Since we upgraded our HA setup from Rancher 1.1.4 to 1.4 we see that shell access and viewing of the logs regularly don’t work. Oddly enough, every once in a while they do while we changed nothing.

After reviewing our security groups, the agent logs, the audit logs and the resources of our managers we could not find a reason why it wouldn’t work. The FAQ mentions that the servers may not be time-synced but I have verified they are (and the mentioned error does not occur).

We currently allow UDP 4500, 500 between nodes, and port 9345 is open between the server nodes. In addition we allow traffic from port 22. Reviewing the audit logs I can see the connection attempts but a proper response seems to be returned.
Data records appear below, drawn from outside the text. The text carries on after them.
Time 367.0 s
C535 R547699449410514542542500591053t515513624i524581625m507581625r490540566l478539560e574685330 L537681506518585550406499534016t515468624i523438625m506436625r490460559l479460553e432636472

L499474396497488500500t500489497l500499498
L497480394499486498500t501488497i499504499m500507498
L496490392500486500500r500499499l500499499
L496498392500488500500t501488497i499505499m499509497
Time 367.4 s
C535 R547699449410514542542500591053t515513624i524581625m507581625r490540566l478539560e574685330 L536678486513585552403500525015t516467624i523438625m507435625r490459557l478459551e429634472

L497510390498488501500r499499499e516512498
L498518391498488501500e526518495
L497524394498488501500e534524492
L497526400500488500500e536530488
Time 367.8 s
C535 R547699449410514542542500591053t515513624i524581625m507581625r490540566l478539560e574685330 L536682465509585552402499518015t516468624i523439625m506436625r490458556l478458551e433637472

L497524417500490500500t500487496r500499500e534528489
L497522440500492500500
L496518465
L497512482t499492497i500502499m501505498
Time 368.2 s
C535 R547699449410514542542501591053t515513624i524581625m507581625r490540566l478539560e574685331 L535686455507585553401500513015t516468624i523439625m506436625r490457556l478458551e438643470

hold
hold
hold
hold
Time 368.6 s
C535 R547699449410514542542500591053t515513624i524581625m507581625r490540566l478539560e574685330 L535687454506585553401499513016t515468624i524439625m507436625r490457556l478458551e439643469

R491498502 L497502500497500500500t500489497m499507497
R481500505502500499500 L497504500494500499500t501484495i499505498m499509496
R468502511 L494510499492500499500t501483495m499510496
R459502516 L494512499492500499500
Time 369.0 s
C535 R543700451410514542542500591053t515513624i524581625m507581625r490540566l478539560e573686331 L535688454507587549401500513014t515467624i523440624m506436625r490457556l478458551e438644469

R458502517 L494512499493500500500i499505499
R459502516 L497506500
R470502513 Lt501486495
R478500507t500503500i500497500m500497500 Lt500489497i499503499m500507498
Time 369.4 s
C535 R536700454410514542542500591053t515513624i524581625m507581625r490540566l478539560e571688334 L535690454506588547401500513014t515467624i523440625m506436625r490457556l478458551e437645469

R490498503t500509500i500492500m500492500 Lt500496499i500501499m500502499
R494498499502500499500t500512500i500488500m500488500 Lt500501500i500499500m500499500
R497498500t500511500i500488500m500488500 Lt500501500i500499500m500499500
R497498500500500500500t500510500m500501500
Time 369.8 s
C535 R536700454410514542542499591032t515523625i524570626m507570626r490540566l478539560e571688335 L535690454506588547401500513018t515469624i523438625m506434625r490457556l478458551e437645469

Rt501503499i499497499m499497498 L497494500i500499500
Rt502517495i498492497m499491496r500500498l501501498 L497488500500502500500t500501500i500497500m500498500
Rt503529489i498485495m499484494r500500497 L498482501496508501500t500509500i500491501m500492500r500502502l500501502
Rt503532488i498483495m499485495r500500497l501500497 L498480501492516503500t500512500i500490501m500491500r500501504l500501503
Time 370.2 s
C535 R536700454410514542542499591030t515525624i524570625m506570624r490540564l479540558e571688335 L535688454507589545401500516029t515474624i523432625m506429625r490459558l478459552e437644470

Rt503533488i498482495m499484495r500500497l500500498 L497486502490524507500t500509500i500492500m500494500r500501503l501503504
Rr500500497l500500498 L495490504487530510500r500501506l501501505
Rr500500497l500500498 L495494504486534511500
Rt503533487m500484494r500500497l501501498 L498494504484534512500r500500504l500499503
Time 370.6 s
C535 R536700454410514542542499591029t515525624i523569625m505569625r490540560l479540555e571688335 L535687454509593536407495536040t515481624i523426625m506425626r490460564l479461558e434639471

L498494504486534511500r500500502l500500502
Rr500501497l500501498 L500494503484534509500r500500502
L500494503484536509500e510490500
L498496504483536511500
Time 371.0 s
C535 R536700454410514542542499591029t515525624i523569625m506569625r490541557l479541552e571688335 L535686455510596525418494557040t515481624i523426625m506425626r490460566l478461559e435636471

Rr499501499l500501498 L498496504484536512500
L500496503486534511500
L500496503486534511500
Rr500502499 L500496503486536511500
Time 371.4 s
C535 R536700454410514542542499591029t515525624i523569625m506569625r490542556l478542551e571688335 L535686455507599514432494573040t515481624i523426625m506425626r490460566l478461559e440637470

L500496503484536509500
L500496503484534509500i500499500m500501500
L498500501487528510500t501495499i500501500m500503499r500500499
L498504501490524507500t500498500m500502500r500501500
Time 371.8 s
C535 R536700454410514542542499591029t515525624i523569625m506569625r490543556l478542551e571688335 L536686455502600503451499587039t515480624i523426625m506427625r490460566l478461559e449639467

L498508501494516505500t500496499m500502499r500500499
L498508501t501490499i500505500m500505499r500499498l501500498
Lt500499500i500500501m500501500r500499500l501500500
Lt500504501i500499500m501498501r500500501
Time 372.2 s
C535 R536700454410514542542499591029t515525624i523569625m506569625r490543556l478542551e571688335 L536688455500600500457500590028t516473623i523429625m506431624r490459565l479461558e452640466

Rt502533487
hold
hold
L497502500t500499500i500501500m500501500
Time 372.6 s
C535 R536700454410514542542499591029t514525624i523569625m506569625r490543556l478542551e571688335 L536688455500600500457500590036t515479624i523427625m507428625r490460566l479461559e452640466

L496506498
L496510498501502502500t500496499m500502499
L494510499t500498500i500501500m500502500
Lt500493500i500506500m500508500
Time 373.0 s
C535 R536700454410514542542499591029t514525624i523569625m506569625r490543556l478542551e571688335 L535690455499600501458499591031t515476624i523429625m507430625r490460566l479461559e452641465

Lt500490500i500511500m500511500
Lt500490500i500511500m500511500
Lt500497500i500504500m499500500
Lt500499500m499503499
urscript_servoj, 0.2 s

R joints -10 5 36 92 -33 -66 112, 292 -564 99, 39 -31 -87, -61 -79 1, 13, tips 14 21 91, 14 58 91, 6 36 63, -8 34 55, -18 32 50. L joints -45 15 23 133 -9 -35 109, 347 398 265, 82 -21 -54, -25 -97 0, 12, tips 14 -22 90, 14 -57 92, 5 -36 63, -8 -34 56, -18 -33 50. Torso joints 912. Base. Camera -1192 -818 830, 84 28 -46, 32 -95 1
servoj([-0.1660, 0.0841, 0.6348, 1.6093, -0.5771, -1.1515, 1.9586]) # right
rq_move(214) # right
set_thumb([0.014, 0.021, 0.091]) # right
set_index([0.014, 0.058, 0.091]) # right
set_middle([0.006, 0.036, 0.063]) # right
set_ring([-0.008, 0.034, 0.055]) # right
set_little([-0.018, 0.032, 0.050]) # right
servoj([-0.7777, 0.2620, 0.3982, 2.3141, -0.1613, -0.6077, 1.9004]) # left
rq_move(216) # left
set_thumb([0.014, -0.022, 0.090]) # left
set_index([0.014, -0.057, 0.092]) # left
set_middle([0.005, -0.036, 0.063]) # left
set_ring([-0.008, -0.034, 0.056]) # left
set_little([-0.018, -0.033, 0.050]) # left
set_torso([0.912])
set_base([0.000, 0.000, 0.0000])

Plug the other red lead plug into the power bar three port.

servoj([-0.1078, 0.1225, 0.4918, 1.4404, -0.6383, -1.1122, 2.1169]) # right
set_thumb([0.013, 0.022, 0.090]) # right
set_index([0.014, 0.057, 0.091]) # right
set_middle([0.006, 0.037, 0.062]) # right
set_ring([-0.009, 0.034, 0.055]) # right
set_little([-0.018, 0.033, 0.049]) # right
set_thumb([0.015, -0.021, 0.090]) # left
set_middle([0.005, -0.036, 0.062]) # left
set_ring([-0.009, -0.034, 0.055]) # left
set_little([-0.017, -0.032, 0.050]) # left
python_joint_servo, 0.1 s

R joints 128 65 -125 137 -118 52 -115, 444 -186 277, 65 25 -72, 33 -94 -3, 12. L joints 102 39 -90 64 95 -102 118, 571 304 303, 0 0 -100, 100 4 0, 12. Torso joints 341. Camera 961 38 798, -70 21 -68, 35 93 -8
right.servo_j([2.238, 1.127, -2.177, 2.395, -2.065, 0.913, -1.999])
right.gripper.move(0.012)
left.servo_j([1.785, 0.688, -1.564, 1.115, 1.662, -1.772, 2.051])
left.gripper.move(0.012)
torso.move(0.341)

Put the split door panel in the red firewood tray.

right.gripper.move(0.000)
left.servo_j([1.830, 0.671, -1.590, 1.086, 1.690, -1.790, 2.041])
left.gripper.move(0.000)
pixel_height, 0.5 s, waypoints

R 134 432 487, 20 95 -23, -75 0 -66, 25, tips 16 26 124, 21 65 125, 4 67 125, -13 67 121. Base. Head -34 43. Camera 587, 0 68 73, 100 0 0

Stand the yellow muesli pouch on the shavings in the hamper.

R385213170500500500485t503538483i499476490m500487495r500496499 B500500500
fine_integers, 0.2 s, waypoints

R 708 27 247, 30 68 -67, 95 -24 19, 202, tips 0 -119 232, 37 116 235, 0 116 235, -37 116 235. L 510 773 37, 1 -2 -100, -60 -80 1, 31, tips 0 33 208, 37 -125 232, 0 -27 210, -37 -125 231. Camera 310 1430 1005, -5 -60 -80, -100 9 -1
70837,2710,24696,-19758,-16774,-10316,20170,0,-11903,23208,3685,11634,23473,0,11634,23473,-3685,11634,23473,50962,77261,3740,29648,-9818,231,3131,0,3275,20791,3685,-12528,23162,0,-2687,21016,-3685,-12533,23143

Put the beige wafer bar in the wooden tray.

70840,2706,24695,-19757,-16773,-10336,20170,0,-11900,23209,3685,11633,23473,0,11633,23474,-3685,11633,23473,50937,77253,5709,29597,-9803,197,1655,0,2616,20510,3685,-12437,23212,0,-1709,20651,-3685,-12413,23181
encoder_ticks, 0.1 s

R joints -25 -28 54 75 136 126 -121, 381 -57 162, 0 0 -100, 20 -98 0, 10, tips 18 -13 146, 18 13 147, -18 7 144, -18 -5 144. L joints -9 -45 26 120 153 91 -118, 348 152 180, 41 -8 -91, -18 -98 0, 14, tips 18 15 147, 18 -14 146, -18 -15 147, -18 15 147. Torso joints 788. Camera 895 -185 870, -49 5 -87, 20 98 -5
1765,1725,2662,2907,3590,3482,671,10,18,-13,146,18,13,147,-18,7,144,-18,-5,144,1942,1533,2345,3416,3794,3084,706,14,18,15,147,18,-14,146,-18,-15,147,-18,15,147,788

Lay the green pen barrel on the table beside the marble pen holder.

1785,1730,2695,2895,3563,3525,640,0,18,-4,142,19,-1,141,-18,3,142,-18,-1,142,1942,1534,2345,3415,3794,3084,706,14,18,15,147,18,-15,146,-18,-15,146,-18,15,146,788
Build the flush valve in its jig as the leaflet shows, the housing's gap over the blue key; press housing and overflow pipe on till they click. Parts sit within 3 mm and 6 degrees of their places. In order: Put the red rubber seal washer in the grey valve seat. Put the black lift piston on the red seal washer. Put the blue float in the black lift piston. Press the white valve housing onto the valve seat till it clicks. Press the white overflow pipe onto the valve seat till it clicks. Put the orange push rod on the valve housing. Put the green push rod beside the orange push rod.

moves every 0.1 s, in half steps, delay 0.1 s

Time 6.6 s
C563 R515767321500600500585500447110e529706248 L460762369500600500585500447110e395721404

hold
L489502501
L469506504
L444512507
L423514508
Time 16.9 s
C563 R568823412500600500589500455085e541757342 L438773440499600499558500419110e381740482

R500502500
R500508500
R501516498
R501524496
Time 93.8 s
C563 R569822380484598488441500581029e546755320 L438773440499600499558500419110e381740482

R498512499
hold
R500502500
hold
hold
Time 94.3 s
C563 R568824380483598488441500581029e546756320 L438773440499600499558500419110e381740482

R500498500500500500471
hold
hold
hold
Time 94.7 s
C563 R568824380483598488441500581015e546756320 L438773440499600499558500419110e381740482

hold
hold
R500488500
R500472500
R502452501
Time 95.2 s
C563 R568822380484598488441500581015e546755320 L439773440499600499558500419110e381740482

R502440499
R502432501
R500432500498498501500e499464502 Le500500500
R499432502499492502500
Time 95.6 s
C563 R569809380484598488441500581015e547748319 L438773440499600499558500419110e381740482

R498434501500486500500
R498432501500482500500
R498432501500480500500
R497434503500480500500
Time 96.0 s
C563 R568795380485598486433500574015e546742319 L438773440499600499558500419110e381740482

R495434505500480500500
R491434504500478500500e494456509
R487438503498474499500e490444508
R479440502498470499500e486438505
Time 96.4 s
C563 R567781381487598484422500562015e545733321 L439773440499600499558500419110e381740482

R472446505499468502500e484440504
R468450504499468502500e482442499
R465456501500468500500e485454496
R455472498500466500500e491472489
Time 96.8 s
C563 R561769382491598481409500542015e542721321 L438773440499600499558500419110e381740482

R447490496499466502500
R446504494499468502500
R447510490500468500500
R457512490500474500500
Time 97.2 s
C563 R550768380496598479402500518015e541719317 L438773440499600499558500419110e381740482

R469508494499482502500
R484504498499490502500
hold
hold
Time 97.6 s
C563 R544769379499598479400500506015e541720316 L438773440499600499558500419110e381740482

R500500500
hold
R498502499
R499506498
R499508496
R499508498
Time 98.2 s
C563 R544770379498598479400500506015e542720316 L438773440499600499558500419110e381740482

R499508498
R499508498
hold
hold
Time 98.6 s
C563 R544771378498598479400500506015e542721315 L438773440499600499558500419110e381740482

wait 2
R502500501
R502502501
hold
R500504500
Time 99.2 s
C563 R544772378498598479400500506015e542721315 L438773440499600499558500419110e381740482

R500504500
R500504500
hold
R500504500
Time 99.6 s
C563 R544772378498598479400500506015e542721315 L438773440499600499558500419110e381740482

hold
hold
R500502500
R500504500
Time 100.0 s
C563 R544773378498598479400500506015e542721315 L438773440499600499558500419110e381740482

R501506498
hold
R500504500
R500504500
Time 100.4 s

Does anyone here have an angle that I can try or something I might have missed during troubleshooting?

1 Like

Hi,

I am having the same issues, shell just opens and closes, logs say “disconnected” stats are in “connecting” state.
All servers are in sync and there is no firewall between them. Would love to see this resolved as well.

We also running 1.4 rancher version.

kr,
Milos

Our issues with the terminal and logs appear to be solved; we discovered in the rancher-server logs that they were unable to communicate with eachother through port 80 on the public interface. Since we opened that up in the security groups it seems to be working consistently again

Actually i discovered that every time i try to execute shell i get this in the logs of the agent (nothing on rancher server):

time=“2017-02-09T21:22:38Z” level=error msg=“Error writing EOT message.” error=“write unix @->/var/run/docker.sock: write: broken pipe”

kr,
Milos

Opened port 80 where?, on the Rancher HA servers or the nodes ?

So did you ingress rules allow port 80 access directly or only from your load balancer or between the nodes (and restricted to self) ?

I opened port 80 between the HA servers themselves. I have to add that we configured Rancher HA to listen to port 80 instead of 8080; so for others I think 8080 would make more sense.